When to use AI-OCR?

When to use AI-OCR?

What is OCR?

OCR, or Optical Character Recognition, is one of the traditional computer vision tasks. It allows computers to analyze printed or handwritten documents and convert the text data to digital formats so that computers can understand and process.

Human eyes can recognize various patterns, fonts and styles. While with computers, any scanned document is a graphic file. OCR software needs to localize, detect and recognize characters on the scanned image and turns data into a computer text file. After that steps, data becomes meaningful information. Texts in a machine-readable form can then be used for different purposes. They can be used in search of patterns, used to generate meaningful reports, fed into excel spreadsheets, sent to another computer software such as ERP or accounting etc.


Traditional OCR

The traditional OCR solution solved the manual data entry steps required for capturing data. It works very well with high accuracy when the document is low variable. The way traditional OCR works is similar to biometric device. Photo sensor technology was used to collect the match points of physical attributes and then convert it into known data types. The known types are stored in the mapping database. Thus it requires a setup process to define mapping rules and templates. This approach works well if the text layout within the scanned image matches the layout coded in the template. However the rules definition and templates setup can be annoying and time-consuming.


One example of using OCR technology is the postal system. OCR can be designed to mark codes for easier sorting with high-speed sorting machines in the postal distribution system. Thanks to the low variability with letters and packages, the process is much easier and the output is highly accurate comparing to other applications.


Difficulties with Traditional OCR

When it comes to OCR, rules and templates are required in order for the technology to actually capture the necessary data. This means a long and expensive set up process because each individual alteration requires a new rule. There are also streams of errors that can arise such as false positives from having zero flexibility in regards to document variability. OCR technology cannot be totally automated - there will always need to be more rules set up. For instance, when it comes to invoice digitization, every field needs an individual rule.

Traditional OCR will be problematic when dealing with a large number of document layouts or in cases the business frequently encounters new types of documents. One example is for invoice processing system which receives new types of invoices from different suppliers. The template approach may work well initially but when the number of suppliers grows and changes, the number of rules and templates will be increased rapidly and become unmanageable.

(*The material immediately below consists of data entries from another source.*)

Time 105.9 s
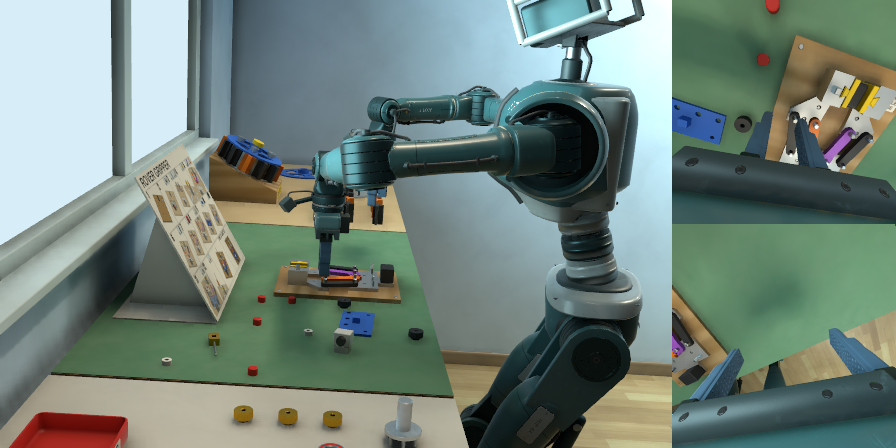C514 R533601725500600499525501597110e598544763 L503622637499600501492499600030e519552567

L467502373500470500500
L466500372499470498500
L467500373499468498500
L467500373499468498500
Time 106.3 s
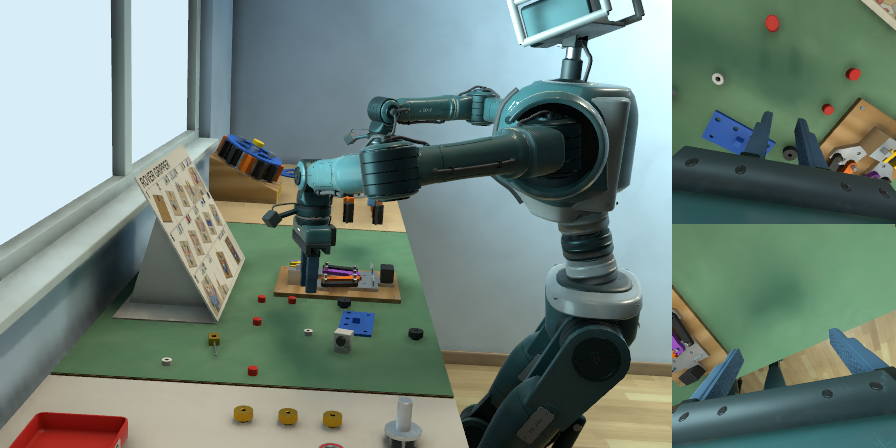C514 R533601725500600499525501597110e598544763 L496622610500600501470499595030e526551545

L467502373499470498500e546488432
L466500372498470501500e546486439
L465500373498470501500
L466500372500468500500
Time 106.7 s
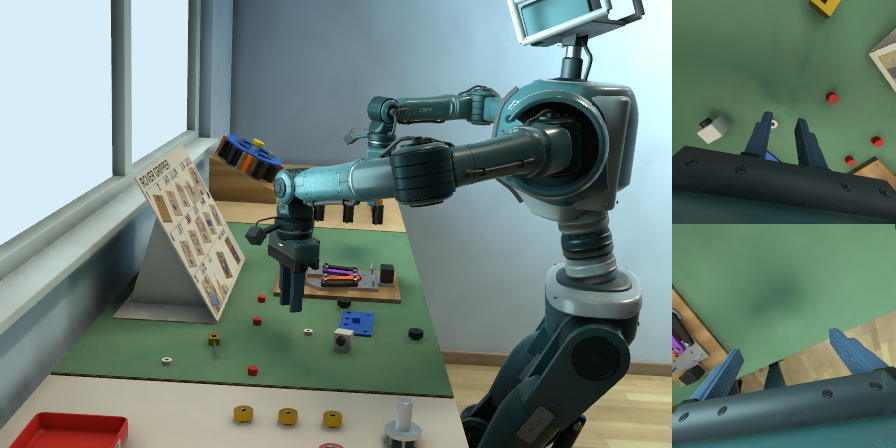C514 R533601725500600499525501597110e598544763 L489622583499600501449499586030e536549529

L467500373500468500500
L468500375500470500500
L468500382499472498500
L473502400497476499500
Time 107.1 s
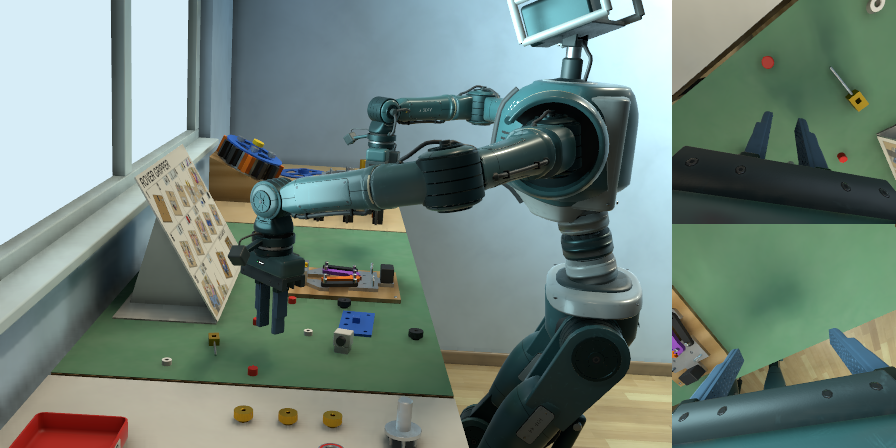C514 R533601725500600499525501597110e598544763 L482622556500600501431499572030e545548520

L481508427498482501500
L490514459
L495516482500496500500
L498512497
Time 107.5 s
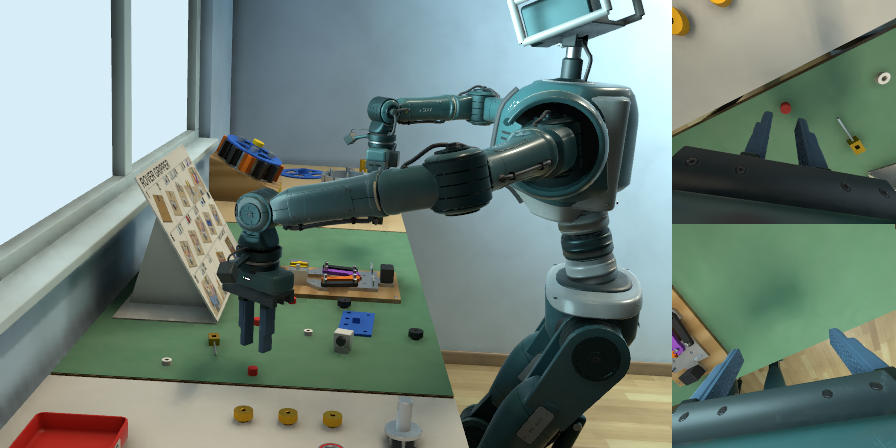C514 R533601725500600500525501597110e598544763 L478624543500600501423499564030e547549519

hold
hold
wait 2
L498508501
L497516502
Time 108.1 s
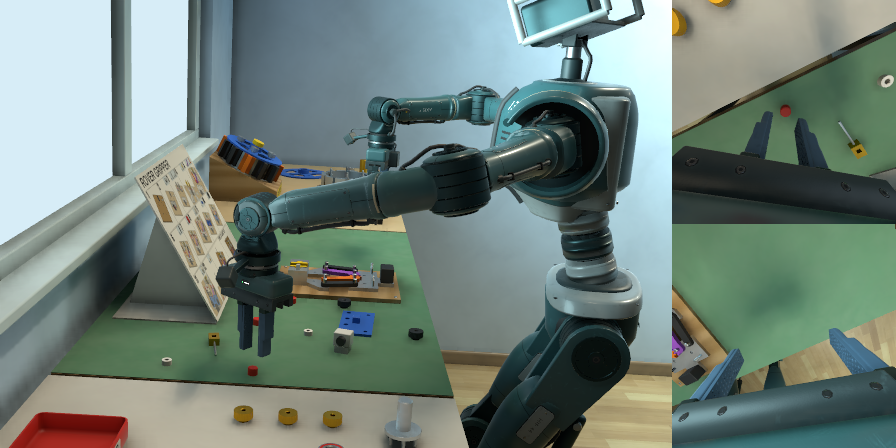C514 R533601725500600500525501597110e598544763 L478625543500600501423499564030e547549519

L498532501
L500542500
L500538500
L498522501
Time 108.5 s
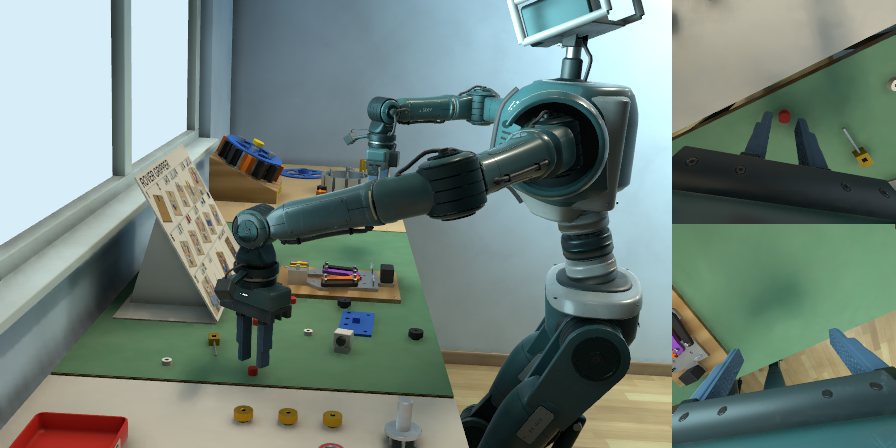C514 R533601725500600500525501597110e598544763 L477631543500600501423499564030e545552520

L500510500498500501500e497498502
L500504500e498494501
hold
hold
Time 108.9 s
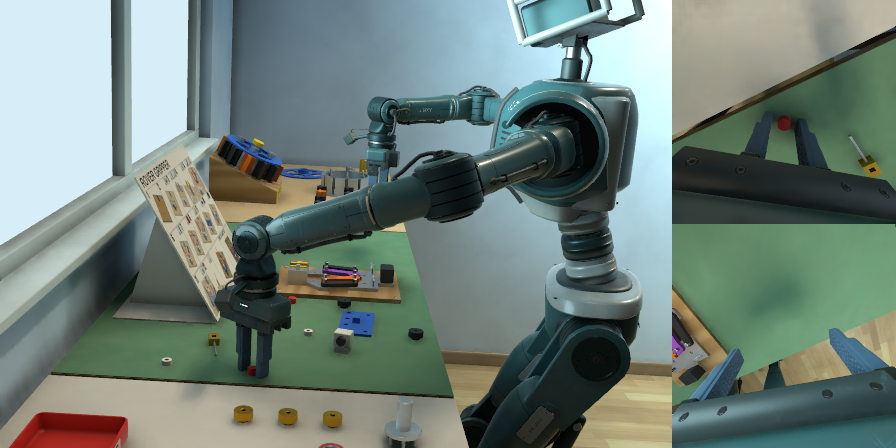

What is Artificial Intelligence (AI)?

Artificial intelligence (AI) is branch of computer science that dealing with the creation of intelligent machines that work and react like humans. According to the Merriam-Webster dictionary, AI is “a branch of computer science dealing with the simulation of intelligent behavior in computers” with “the capability of a machine to imitate intelligent human behavior”.

As of today, AI is used in almost every aspect of our lives. According to Forbes, of companies interviewed, 61% see developing AI as an urgent issue, while only 50% have implemented some kind of AI. At the same time, 83% of respondents believe that AI is a strategic priority for businesses today.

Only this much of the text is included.